Image: Robert Day

The String Quartet’s Guide to Sex and Anxiety review

The String Quartet’s Guide to Sex and Anxiety is a powerful blend of drama and music which explores the links between sex and anxiety in unprecedented and subtle ways. Four actors and four musicians. Only piles of chairs and bookstands as props on stage. For 90 minutes, the focus is on the words and on the music notes at the Repertory Theatre in Birmingham.

The title itself is a provocation. It contains two words that often sound like taboos – sexuality and mental health, connected and intertwined more often than we think. One of the four actors, Cathy Tyson, admitted in a recent interview with Mark Fisher: “Every time I mention the title to people they laugh, which is great.” Laughter is certainly a way to get to the viewers, especially if the topic is so important and so relatable to the majority of society. The show itself becomes comic and hilarious at times. “When I told this person what I was doing, they started to tell me what was going on in their lives and the problems they had. That’s just from the title,” Tyson continued, highlighting the resonance that this production had with people even outside the theatre.

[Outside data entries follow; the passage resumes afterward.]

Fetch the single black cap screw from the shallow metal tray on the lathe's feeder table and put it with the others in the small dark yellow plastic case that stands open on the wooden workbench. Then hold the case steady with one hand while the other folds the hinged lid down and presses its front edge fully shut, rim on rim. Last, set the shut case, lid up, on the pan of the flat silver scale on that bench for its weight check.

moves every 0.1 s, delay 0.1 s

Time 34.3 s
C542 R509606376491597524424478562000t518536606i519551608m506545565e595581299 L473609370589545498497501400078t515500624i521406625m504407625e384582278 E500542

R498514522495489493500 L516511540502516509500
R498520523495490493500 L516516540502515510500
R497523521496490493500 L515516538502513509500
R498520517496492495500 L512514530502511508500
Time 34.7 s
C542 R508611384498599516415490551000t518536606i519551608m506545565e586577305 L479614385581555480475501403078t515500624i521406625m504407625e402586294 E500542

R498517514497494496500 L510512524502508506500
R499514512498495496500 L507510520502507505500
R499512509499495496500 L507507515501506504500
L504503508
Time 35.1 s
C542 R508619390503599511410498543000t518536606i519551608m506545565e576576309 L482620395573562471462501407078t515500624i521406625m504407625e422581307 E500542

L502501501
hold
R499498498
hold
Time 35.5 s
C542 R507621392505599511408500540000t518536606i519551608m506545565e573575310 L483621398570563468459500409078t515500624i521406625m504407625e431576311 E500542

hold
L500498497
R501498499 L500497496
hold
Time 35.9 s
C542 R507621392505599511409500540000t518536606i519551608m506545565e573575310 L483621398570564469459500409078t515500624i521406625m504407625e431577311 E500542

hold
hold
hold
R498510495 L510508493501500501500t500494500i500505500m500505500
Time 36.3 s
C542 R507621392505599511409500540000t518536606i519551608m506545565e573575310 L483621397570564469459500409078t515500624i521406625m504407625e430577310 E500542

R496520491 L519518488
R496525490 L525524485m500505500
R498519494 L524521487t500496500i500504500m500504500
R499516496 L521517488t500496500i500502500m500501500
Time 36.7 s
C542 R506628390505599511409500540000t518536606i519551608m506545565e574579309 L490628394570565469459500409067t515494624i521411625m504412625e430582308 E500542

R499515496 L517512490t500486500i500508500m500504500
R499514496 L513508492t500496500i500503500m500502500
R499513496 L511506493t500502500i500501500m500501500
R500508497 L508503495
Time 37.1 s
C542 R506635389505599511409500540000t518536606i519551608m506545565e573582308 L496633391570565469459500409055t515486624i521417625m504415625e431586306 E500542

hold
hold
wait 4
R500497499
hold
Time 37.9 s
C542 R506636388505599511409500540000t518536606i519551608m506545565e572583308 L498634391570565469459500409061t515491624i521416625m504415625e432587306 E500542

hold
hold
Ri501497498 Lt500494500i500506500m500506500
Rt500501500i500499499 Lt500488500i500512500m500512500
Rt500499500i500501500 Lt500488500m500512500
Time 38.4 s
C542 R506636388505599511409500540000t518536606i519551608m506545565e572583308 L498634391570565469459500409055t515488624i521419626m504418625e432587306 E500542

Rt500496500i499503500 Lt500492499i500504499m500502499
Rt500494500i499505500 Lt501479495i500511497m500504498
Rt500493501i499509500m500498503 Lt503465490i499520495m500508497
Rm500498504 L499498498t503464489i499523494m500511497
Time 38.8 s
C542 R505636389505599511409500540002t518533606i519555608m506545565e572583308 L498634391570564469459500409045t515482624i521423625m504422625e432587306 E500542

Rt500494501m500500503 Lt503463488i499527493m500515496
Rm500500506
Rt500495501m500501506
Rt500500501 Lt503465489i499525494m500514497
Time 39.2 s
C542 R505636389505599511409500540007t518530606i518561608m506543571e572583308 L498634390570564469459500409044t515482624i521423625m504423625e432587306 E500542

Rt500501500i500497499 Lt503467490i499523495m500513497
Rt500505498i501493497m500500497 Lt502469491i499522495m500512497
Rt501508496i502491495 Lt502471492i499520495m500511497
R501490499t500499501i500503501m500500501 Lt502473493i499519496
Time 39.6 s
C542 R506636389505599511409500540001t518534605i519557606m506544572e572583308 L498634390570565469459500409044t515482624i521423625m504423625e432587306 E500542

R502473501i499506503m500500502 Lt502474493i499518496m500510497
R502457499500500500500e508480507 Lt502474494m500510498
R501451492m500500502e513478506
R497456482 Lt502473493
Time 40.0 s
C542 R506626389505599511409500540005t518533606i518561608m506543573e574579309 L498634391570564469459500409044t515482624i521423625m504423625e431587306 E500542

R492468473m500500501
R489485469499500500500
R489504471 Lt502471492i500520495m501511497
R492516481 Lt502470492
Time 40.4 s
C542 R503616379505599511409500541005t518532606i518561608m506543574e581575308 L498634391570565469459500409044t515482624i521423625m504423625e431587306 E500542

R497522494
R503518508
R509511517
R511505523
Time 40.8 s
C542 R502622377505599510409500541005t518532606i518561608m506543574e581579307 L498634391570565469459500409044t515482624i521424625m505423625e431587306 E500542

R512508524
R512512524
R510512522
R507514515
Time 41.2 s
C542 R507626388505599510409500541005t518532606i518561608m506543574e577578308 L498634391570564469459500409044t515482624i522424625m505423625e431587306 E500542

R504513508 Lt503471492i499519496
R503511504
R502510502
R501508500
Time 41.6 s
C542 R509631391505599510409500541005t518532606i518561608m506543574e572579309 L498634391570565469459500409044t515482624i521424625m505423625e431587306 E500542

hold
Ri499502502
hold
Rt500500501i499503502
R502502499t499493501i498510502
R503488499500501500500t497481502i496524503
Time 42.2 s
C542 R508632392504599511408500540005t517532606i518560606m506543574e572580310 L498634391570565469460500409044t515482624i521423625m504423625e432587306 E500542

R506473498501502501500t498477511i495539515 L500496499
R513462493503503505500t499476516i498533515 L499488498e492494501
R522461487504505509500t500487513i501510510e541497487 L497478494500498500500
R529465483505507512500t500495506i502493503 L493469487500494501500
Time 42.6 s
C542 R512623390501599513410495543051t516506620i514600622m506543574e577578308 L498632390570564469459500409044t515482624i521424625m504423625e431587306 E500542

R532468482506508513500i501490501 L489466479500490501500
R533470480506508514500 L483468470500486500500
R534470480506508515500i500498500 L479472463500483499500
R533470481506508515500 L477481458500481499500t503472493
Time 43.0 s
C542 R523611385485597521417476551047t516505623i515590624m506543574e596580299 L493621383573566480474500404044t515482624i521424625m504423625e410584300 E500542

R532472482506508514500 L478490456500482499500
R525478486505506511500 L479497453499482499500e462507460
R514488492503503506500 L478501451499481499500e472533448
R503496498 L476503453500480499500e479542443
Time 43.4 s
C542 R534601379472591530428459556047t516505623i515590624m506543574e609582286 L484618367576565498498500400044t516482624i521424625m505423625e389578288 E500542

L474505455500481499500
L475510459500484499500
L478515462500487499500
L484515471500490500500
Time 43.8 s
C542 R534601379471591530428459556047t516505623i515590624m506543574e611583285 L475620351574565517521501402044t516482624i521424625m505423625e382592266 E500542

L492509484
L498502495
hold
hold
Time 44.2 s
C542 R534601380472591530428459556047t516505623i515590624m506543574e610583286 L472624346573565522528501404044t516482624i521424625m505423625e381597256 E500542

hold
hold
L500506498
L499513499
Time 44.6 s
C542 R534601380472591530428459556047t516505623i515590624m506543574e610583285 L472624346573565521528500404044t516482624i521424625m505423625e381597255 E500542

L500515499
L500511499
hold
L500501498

The title contains two words that often sound like taboos – sexuality and mental health

The show clearly aims to bring the viewers out of their comfort zone. It pushes them to face mental health problems that are too common to be ignored. The characters are not afraid to say words like ‘orgasm’ or ‘sperm’; they are not afraid to mimic gestures that are instantly associated with oral sex. But in the atmosphere created by musicians Oliver Heath, Chris Murray, Gary Pomeroy and Sara Wolstenholme, known as the Heat Quartet, everything seems filtrated through different lenses and the viewer is mesmerised and sometimes shocked. For example, I jumped out of my seat when at the end of Beethoven’s String Quartet No.11, Opus 95, the tall piles of chairs at the back of the stage crashed down to the floor. It was a voluntary sound of destruction and it had a shocking effect.

Monologues by all four actors were extremely moving, providing accounts of several experiences of coping with anxiety and sexuality in everyday life. Miltos Yerolemou, a Game of Thrones star who you will struggle to recognise on a theatre stage, opens and closes the show with two very intense pieces that are probably the most memorable. The opening monologue is from Robert Burton’s Anatomy of Melancholy, a medical text published in 1621 that focuses on the causes of melancholy, which is what we nowadays call depression. The last one – Soren Kierkegaard’s The Concept of Anxiety – is even more moving.

The show pushes the audience to face mental health problems that are too common to be ignored

Despite the acting performances being of a very high standard, the best part of the whole show was definitely the classical music played by the string quartet, in particular Ligeti’s String Quartet No.2, which represents an interesting piece of avant-garde music.

You might leave the theatre thinking ‘what has just happened?’, but this show stretches the boundaries of what is drama and what is music, blending classical music and philosophy in surprisingly beautiful and weird ways. It will enrich your consciousness of anxiety connected to sexuality.